Here is the import par file. Can I send you more info directly? I don’t want to clutter the comment section with just my problem.
## create or replace directory DP_TRANS_ISY as ‘/nas/trans/DMP/CISY’;
## export ORACLE_PDB_SID=ISYUTF8; impdp parfile=imp_schema_mvr_ISYMV_SCHEMA.par
USERID = ‘/ as sysdba’
directory = DP_TRANS_ISY
dumpfile = exp_schema_mvr_ISYMV_SCHEMA%U.dmp
logfile = imp_schema_mvr_ISYMV_SCHEMA.log
logtime = all
parallel = 32
# full = y
# content = data_only
exclude = statistics
metrics = y
Here is the interesting part of the log file where you can see that the indexes and functional indexes have been imported by all of the dp workers, while the constraints and foreign key constraints have been imported only by worker 1:
01-MAR-23 13:17:28.043: W-6 Processing object type SCHEMA_EXPORT/TABLE/INDEX/INDEX
01-MAR-23 14:04:20.206: W-9 Completed 149 INDEX objects in 2811 seconds
01-MAR-23 14:04:20.206: W-9 Completed by worker 1 3 INDEX objects in 2447 seconds
01-MAR-23 14:04:20.206: W-9 Completed by worker 2 5 INDEX objects in 2624 seconds
01-MAR-23 14:04:20.206: W-9 Completed by worker 3 4 INDEX objects in 2543 seconds
01-MAR-23 14:04:20.206: W-9 Completed by worker 4 3 INDEX objects in 2404 seconds
01-MAR-23 14:04:20.206: W-9 Completed by worker 5 3 INDEX objects in 2566 seconds
01-MAR-23 14:04:20.206: W-9 Completed by worker 6 2 INDEX objects in 2461 seconds
01-MAR-23 14:04:20.206: W-9 Completed by worker 7 7 INDEX objects in 2581 seconds
01-MAR-23 14:04:20.206: W-9 Completed by worker 8 19 INDEX objects in 2623 seconds
01-MAR-23 14:04:20.206: W-9 Completed by worker 9 2 INDEX objects in 2373 seconds
01-MAR-23 14:04:20.206: W-9 Completed by worker 10 12 INDEX objects in 2443 seconds
01-MAR-23 14:04:20.206: W-9 Completed by worker 11 26 INDEX objects in 2811 seconds
01-MAR-23 14:04:20.206: W-9 Completed by worker 12 11 INDEX objects in 2632 seconds
01-MAR-23 14:04:20.206: W-9 Completed by worker 13 7 INDEX objects in 2507 seconds
01-MAR-23 14:04:20.206: W-9 Completed by worker 14 31 INDEX objects in 2643 seconds
01-MAR-23 14:04:20.206: W-9 Completed by worker 15 9 INDEX objects in 2599 seconds
01-MAR-23 14:04:20.206: W-9 Completed by worker 16 5 INDEX objects in 2504 seconds
01-MAR-23 14:04:20.218: W-9 Processing object type SCHEMA_EXPORT/TABLE/INDEX/FUNCTIONAL_INDEX/INDEX
01-MAR-23 14:19:35.181: W-1 Completed 2 INDEX objects in 914 seconds
01-MAR-23 14:19:35.181: W-1 Completed by worker 4 1 INDEX objects in 914 seconds
01-MAR-23 14:19:35.181: W-1 Completed by worker 10 1 INDEX objects in 43 seconds
01-MAR-23 14:19:35.184: W-1 Processing object type SCHEMA_EXPORT/TABLE/CONSTRAINT/CONSTRAINT
01-MAR-23 17:22:50.136: W-6 Completed 75 CONSTRAINT objects in 10994 seconds
01-MAR-23 17:22:50.136: W-6 Completed by worker 1 75 CONSTRAINT objects in 10994 seconds
01-MAR-23 17:22:50.138: W-6 Processing object type SCHEMA_EXPORT/TABLE/CONSTRAINT/REF_CONSTRAINT
01-MAR-23 17:22:51.440: W-16 Completed 12 REF_CONSTRAINT objects in 0 seconds
01-MAR-23 17:22:51.440: W-16 Completed by worker 1 12 REF_CONSTRAINT objects in 0 seconds
sorry for the VERY late reply. We discussed this internally weeks ago already but I did not follow up yet with you. Please always feel free to mail me directly since we worked together for such a long time.

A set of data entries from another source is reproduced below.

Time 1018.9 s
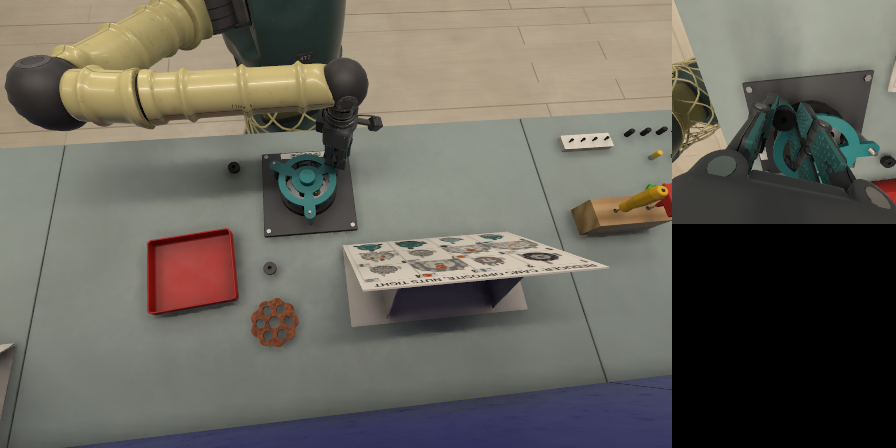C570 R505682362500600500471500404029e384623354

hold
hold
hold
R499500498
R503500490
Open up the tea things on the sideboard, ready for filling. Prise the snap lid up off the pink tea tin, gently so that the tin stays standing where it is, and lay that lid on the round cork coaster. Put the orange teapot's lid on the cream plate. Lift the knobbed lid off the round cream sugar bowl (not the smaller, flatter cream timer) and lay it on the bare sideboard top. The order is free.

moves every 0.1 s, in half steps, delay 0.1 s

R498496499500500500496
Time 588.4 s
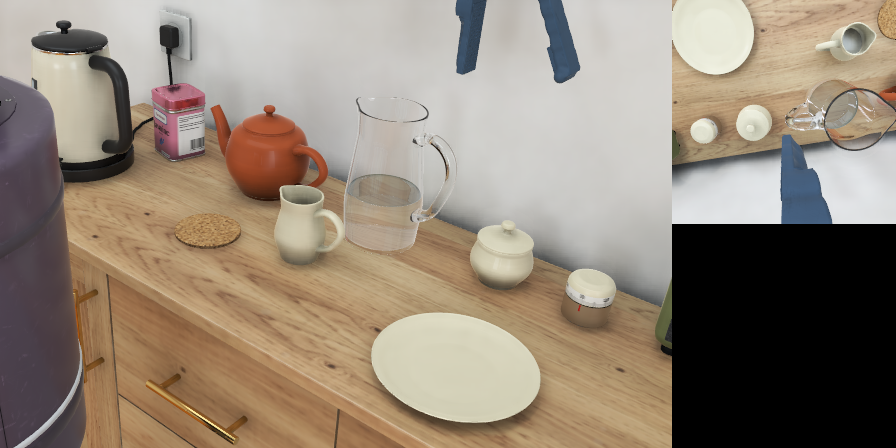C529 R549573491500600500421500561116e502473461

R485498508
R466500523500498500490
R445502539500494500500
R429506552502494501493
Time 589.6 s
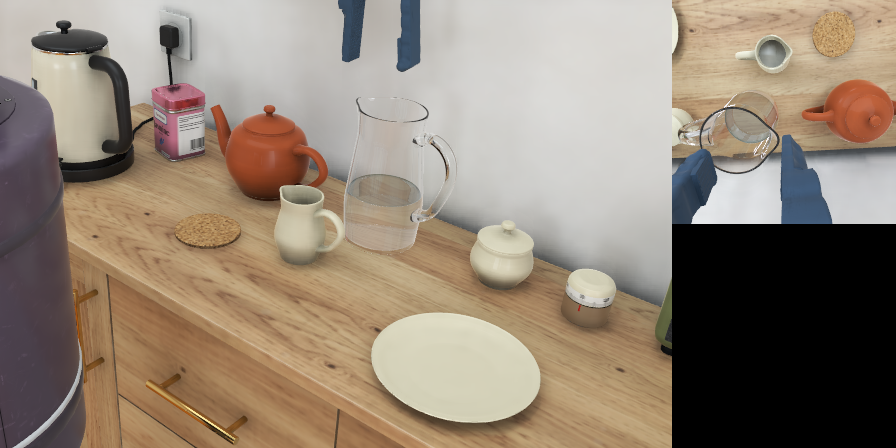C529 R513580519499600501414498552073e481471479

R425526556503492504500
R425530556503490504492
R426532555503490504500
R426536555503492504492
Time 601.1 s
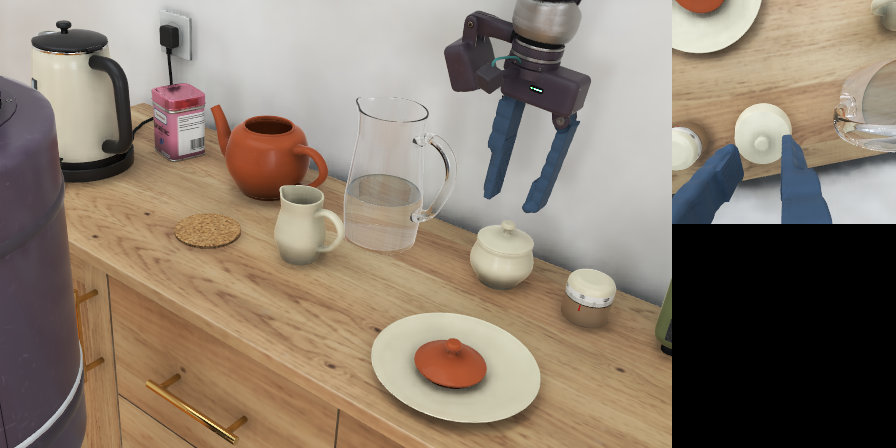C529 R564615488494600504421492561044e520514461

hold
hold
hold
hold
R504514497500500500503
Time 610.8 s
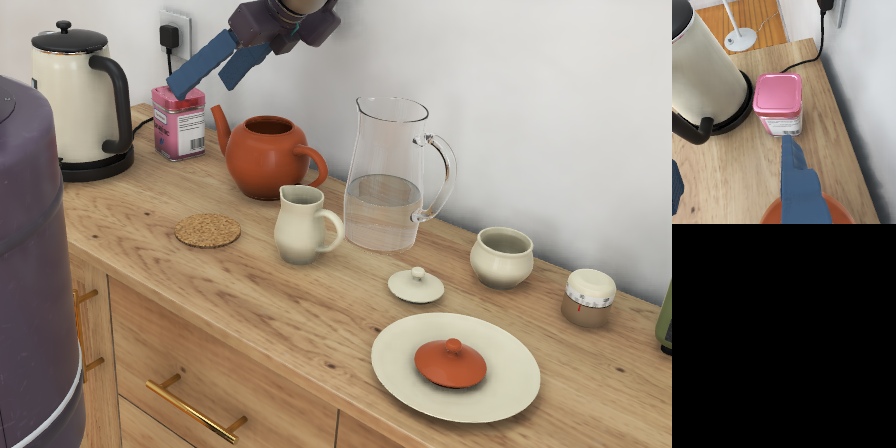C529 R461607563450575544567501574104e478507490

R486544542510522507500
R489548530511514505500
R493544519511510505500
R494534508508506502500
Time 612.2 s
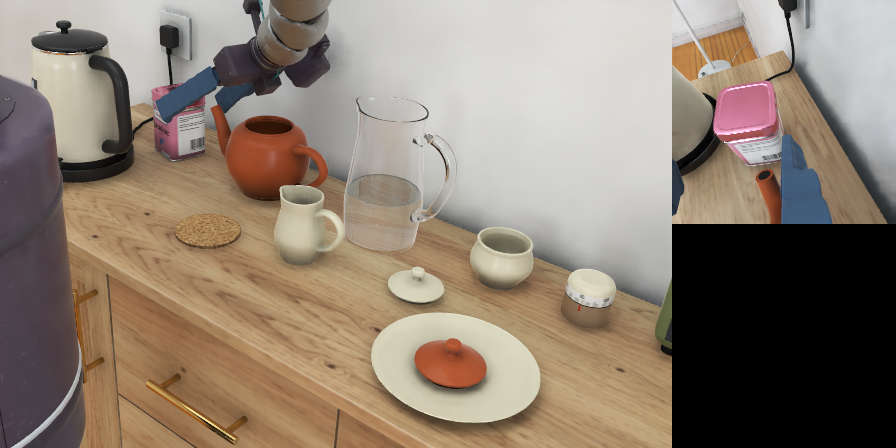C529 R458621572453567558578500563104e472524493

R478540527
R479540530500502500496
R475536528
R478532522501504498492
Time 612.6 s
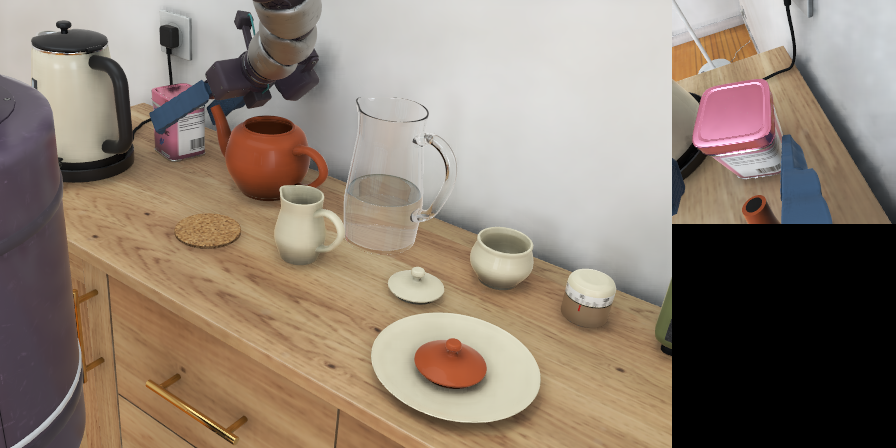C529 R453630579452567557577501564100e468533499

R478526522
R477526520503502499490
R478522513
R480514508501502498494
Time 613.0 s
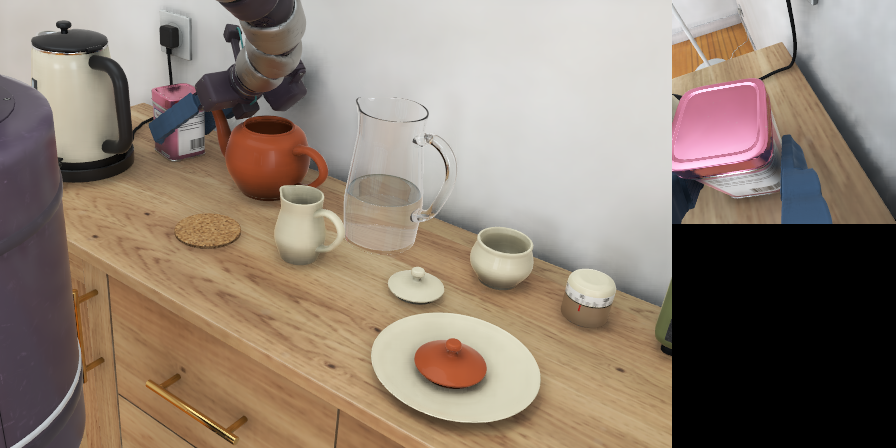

“Constraint indexes (primary keys, anyway, which are implemented as unique indexes) are not built at the same point as the other indexes, and in fact Data Pump isn’t the entity directing creation of those indexes. PK indexes are also not excluded if you EXCLUDE=INDEX, because they are table objects, not index objects.
We do import other constraints in parallel, as we do indexes, since 220.127.116.11. But I think that PK constraints are not done that way because they are created when the table is built. That’s my recollection, but if there is a logfile showing what he is seeing, that might help.”
I shared your log with Bill and Roy. If something strange is shown, I will follow up with you via email.